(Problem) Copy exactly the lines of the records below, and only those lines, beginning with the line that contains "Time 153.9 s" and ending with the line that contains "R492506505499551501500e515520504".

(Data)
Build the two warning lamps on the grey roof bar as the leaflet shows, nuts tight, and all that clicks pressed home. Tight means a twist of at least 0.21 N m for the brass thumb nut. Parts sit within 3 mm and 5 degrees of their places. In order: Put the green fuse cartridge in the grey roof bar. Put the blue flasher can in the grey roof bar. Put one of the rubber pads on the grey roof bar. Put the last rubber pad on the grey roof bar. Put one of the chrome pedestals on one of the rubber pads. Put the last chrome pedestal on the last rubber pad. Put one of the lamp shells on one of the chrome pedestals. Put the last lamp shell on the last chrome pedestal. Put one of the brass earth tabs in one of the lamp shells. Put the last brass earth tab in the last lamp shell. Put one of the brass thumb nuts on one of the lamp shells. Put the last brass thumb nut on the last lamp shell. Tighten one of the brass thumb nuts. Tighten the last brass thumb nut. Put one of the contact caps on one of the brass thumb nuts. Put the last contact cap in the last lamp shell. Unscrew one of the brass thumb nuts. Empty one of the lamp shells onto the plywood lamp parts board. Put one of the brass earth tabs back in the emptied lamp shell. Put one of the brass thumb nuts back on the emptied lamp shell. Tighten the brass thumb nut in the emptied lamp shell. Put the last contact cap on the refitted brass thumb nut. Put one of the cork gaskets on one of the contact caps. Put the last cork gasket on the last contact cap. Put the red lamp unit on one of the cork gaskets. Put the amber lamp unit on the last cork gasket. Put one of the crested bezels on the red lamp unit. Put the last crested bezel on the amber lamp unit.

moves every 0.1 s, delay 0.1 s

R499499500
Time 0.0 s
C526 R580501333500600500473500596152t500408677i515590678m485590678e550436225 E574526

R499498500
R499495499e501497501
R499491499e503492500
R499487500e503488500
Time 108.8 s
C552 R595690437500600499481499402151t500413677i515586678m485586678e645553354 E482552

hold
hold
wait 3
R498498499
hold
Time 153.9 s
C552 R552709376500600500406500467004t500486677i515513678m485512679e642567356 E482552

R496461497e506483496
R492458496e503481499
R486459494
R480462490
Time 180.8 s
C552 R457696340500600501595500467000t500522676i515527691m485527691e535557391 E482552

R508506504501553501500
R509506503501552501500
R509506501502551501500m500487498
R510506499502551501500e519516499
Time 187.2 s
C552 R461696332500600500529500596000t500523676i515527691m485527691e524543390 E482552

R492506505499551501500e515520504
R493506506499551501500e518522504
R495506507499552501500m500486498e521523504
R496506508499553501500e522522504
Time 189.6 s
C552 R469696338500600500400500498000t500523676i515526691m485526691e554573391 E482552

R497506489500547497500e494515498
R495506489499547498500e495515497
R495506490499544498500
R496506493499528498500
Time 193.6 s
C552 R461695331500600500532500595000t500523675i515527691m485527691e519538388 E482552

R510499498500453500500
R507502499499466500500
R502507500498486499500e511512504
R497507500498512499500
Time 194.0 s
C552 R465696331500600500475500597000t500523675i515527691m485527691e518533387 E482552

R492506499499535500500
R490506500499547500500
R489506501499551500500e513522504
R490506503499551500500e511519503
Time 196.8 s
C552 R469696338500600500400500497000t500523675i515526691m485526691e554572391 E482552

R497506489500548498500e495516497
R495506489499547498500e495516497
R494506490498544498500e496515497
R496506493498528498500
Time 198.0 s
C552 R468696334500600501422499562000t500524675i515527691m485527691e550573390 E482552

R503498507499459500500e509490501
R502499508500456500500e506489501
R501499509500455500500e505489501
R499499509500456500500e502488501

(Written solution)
Time 153.9 s
C552 R552709376500600500406500467004t500486677i515513678m485512679e642567356 E482552

R496461497e506483496
R492458496e503481499
R486459494
R480462490
Time 180.8 s
C552 R457696340500600501595500467000t500522676i515527691m485527691e535557391 E482552

R508506504501553501500
R509506503501552501500
R509506501502551501500m500487498
R510506499502551501500e519516499
Time 187.2 s
C552 R461696332500600500529500596000t500523676i515527691m485527691e524543390 E482552

R492506505499551501500e515520504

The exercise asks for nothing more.